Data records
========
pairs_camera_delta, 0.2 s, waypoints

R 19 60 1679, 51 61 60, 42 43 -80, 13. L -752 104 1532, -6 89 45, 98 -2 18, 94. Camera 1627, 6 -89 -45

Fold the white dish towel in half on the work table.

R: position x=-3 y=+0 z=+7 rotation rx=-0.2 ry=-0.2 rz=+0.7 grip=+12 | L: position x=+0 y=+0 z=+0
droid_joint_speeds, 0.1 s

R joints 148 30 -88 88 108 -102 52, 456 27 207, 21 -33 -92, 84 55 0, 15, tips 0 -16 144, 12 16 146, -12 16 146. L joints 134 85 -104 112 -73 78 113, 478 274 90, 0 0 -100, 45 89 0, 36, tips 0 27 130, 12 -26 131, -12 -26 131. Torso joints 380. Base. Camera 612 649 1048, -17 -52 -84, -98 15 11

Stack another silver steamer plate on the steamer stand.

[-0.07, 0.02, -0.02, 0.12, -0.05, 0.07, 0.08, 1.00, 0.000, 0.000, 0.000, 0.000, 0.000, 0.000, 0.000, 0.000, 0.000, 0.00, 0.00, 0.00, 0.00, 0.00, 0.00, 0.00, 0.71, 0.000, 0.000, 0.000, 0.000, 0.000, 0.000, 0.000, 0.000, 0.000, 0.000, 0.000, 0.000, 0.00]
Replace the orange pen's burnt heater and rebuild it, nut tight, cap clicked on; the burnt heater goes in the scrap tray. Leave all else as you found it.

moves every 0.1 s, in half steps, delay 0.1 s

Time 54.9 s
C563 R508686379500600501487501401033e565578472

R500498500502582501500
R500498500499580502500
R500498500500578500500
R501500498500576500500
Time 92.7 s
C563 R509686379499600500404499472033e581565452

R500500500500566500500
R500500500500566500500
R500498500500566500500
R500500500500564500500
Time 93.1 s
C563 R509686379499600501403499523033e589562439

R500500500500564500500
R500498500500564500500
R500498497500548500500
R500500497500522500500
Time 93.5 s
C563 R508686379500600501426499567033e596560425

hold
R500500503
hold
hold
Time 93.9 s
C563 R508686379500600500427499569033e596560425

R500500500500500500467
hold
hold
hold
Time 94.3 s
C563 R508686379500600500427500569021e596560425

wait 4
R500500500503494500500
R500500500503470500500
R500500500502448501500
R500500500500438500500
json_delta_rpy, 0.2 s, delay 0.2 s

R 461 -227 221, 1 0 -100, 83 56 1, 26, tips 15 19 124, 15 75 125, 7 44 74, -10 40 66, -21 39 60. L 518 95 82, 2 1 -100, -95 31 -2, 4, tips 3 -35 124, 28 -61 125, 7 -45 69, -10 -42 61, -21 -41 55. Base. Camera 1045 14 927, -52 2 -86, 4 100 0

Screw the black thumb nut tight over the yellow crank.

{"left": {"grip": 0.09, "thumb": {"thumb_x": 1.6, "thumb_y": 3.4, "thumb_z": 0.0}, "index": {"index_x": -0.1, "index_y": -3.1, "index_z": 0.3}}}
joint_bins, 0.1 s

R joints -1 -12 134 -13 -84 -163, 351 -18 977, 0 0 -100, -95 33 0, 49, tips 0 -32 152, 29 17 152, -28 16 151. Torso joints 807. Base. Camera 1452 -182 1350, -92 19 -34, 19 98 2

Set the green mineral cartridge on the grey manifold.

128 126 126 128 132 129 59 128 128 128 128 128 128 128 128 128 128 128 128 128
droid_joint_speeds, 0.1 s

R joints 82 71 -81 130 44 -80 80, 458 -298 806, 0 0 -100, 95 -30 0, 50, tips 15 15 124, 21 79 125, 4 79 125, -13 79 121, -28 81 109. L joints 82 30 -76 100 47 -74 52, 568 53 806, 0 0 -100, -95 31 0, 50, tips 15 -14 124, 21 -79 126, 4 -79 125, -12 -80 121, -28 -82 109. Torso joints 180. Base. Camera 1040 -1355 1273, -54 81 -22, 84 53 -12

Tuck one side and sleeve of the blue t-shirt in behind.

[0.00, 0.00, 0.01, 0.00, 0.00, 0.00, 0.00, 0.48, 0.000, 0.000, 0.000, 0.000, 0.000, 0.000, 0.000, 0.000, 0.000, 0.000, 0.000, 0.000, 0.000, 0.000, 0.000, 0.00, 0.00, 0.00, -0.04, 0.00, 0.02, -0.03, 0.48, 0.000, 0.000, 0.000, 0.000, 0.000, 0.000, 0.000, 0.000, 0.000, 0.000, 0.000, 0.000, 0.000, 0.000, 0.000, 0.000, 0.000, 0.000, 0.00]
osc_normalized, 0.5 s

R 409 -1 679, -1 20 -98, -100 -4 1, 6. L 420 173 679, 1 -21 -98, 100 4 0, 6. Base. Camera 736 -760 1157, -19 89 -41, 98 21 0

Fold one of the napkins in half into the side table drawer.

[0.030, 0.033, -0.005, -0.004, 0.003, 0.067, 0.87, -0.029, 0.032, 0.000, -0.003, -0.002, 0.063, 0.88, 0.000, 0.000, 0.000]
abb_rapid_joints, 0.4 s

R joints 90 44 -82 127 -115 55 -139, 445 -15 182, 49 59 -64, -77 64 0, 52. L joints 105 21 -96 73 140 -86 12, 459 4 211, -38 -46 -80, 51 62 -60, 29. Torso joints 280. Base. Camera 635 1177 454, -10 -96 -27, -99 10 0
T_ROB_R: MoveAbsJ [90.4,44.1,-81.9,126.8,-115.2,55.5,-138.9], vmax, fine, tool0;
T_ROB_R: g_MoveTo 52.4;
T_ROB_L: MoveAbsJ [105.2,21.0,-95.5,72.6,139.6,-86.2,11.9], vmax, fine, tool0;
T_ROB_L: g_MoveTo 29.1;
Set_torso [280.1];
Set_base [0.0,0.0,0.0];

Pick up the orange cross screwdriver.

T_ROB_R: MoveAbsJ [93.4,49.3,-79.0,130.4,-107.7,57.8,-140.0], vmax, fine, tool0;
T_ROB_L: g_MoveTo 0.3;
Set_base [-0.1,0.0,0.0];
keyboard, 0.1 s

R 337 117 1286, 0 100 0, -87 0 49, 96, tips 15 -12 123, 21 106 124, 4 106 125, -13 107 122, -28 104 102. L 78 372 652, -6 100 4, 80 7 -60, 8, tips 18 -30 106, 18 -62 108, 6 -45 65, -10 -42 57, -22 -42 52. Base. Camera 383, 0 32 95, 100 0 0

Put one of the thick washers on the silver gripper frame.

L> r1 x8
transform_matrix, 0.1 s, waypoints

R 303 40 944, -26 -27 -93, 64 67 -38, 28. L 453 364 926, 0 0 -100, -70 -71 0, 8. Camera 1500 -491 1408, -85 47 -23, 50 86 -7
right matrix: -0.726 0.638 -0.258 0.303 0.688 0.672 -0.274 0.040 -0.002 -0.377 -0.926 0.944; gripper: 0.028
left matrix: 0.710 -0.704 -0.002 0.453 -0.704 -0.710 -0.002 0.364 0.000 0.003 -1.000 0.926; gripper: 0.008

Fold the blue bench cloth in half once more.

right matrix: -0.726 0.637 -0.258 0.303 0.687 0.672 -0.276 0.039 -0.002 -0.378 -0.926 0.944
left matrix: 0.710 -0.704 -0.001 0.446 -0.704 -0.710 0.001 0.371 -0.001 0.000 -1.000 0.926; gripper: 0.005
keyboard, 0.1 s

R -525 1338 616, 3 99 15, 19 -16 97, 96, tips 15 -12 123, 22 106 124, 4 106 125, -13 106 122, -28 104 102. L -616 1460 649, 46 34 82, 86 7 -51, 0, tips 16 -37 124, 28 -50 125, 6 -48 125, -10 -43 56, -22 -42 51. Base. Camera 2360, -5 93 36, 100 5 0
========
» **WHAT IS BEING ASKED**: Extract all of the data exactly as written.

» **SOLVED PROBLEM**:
pairs_camera_delta, 0.2 s, waypoints

R 19 60 1679, 51 61 60, 42 43 -80, 13. L -752 104 1532, -6 89 45, 98 -2 18, 94. Camera 1627, 6 -89 -45

Fold the white dish towel in half on the work table.

R: position x=-3 y=+0 z=+7 rotation rx=-0.2 ry=-0.2 rz=+0.7 grip=+12 | L: position x=+0 y=+0 z=+0
droid_joint_speeds, 0.1 s

R joints 148 30 -88 88 108 -102 52, 456 27 207, 21 -33 -92, 84 55 0, 15, tips 0 -16 144, 12 16 146, -12 16 146. L joints 134 85 -104 112 -73 78 113, 478 274 90, 0 0 -100, 45 89 0, 36, tips 0 27 130, 12 -26 131, -12 -26 131. Torso joints 380. Base. Camera 612 649 1048, -17 -52 -84, -98 15 11

Stack another silver steamer plate on the steamer stand.

[-0.07, 0.02, -0.02, 0.12, -0.05, 0.07, 0.08, 1.00, 0.000, 0.000, 0.000, 0.000, 0.000, 0.000, 0.000, 0.000, 0.000, 0.00, 0.00, 0.00, 0.00, 0.00, 0.00, 0.00, 0.71, 0.000, 0.000, 0.000, 0.000, 0.000, 0.000, 0.000, 0.000, 0.000, 0.000, 0.000, 0.000, 0.00]
Replace the orange pen's burnt heater and rebuild it, nut tight, cap clicked on; the burnt heater goes in the scrap tray. Leave all else as you found it.

moves every 0.1 s, in half steps, delay 0.1 s

Time 54.9 s
C563 R508686379500600501487501401033e565578472

R500498500502582501500
R500498500499580502500
R500498500500578500500
R501500498500576500500
Time 92.7 s
C563 R509686379499600500404499472033e581565452

R500500500500566500500
R500500500500566500500
R500498500500566500500
R500500500500564500500
Time 93.1 s
C563 R509686379499600501403499523033e589562439

R500500500500564500500
R500498500500564500500
R500498497500548500500
R500500497500522500500
Time 93.5 s
C563 R508686379500600501426499567033e596560425

hold
R500500503
hold
hold
Time 93.9 s
C563 R508686379500600500427499569033e596560425

R500500500500500500467
hold
hold
hold
Time 94.3 s
C563 R508686379500600500427500569021e596560425

wait 4
R500500500503494500500
R500500500503470500500
R500500500502448501500
R500500500500438500500
json_delta_rpy, 0.2 s, delay 0.2 s

R 461 -227 221, 1 0 -100, 83 56 1, 26, tips 15 19 124, 15 75 125, 7 44 74, -10 40 66, -21 39 60. L 518 95 82, 2 1 -100, -95 31 -2, 4, tips 3 -35 124, 28 -61 125, 7 -45 69, -10 -42 61, -21 -41 55. Base. Camera 1045 14 927, -52 2 -86, 4 100 0

Screw the black thumb nut tight over the yellow crank.

{"left": {"grip": 0.09, "thumb": {"thumb_x": 1.6, "thumb_y": 3.4, "thumb_z": 0.0}, "index": {"index_x": -0.1, "index_y": -3.1, "index_z": 0.3}}}
joint_bins, 0.1 s

R joints -1 -12 134 -13 -84 -163, 351 -18 977, 0 0 -100, -95 33 0, 49, tips 0 -32 152, 29 17 152, -28 16 151. Torso joints 807. Base. Camera 1452 -182 1350, -92 19 -34, 19 98 2

Set the green mineral cartridge on the grey manifold.

128 126 126 128 132 129 59 128 128 128 128 128 128 128 128 128 128 128 128 128
droid_joint_speeds, 0.1 s

R joints 82 71 -81 130 44 -80 80, 458 -298 806, 0 0 -100, 95 -30 0, 50, tips 15 15 124, 21 79 125, 4 79 125, -13 79 121, -28 81 109. L joints 82 30 -76 100 47 -74 52, 568 53 806, 0 0 -100, -95 31 0, 50, tips 15 -14 124, 21 -79 126, 4 -79 125, -12 -80 121, -28 -82 109. Torso joints 180. Base. Camera 1040 -1355 1273, -54 81 -22, 84 53 -12

Tuck one side and sleeve of the blue t-shirt in behind.

[0.00, 0.00, 0.01, 0.00, 0.00, 0.00, 0.00, 0.48, 0.000, 0.000, 0.000, 0.000, 0.000, 0.000, 0.000, 0.000, 0.000, 0.000, 0.000, 0.000, 0.000, 0.000, 0.000, 0.00, 0.00, 0.00, -0.04, 0.00, 0.02, -0.03, 0.48, 0.000, 0.000, 0.000, 0.000, 0.000, 0.000, 0.000, 0.000, 0.000, 0.000, 0.000, 0.000, 0.000, 0.000, 0.000, 0.000, 0.000, 0.000, 0.00]
osc_normalized, 0.5 s

R 409 -1 679, -1 20 -98, -100 -4 1, 6. L 420 173 679, 1 -21 -98, 100 4 0, 6. Base. Camera 736 -760 1157, -19 89 -41, 98 21 0

Fold one of the napkins in half into the side table drawer.

[0.030, 0.033, -0.005, -0.004, 0.003, 0.067, 0.87, -0.029, 0.032, 0.000, -0.003, -0.002, 0.063, 0.88, 0.000, 0.000, 0.000]
abb_rapid_joints, 0.4 s

R joints 90 44 -82 127 -115 55 -139, 445 -15 182, 49 59 -64, -77 64 0, 52. L joints 105 21 -96 73 140 -86 12, 459 4 211, -38 -46 -80, 51 62 -60, 29. Torso joints 280. Base. Camera 635 1177 454, -10 -96 -27, -99 10 0
T_ROB_R: MoveAbsJ [90.4,44.1,-81.9,126.8,-115.2,55.5,-138.9], vmax, fine, tool0;
T_ROB_R: g_MoveTo 52.4;
T_ROB_L: MoveAbsJ [105.2,21.0,-95.5,72.6,139.6,-86.2,11.9], vmax, fine, tool0;
T_ROB_L: g_MoveTo 29.1;
Set_torso [280.1];
Set_base [0.0,0.0,0.0];

Pick up the orange cross screwdriver.

T_ROB_R: MoveAbsJ [93.4,49.3,-79.0,130.4,-107.7,57.8,-140.0], vmax, fine, tool0;
T_ROB_L: g_MoveTo 0.3;
Set_base [-0.1,0.0,0.0];
keyboard, 0.1 s

R 337 117 1286, 0 100 0, -87 0 49, 96, tips 15 -12 123, 21 106 124, 4 106 125, -13 107 122, -28 104 102. L 78 372 652, -6 100 4, 80 7 -60, 8, tips 18 -30 106, 18 -62 108, 6 -45 65, -10 -42 57, -22 -42 52. Base. Camera 383, 0 32 95, 100 0 0

Put one of the thick washers on the silver gripper frame.

L> r1 x8
transform_matrix, 0.1 s, waypoints

R 303 40 944, -26 -27 -93, 64 67 -38, 28. L 453 364 926, 0 0 -100, -70 -71 0, 8. Camera 1500 -491 1408, -85 47 -23, 50 86 -7
right matrix: -0.726 0.638 -0.258 0.303 0.688 0.672 -0.274 0.040 -0.002 -0.377 -0.926 0.944; gripper: 0.028
left matrix: 0.710 -0.704 -0.002 0.453 -0.704 -0.710 -0.002 0.364 0.000 0.003 -1.000 0.926; gripper: 0.008

Fold the blue bench cloth in half once more.

right matrix: -0.726 0.637 -0.258 0.303 0.687 0.672 -0.276 0.039 -0.002 -0.378 -0.926 0.944
left matrix: 0.710 -0.704 -0.001 0.446 -0.704 -0.710 0.001 0.371 -0.001 0.000 -1.000 0.926; gripper: 0.005
keyboard, 0.1 s

R -525 1338 616, 3 99 15, 19 -16 97, 96, tips 15 -12 123, 22 106 124, 4 106 125, -13 106 122, -28 104 102. L -616 1460 649, 46 34 82, 86 7 -51, 0, tips 16 -37 124, 28 -50 125, 6 -48 125, -10 -43 56, -22 -42 51. Base. Camera 2360, -5 93 36, 100 5 0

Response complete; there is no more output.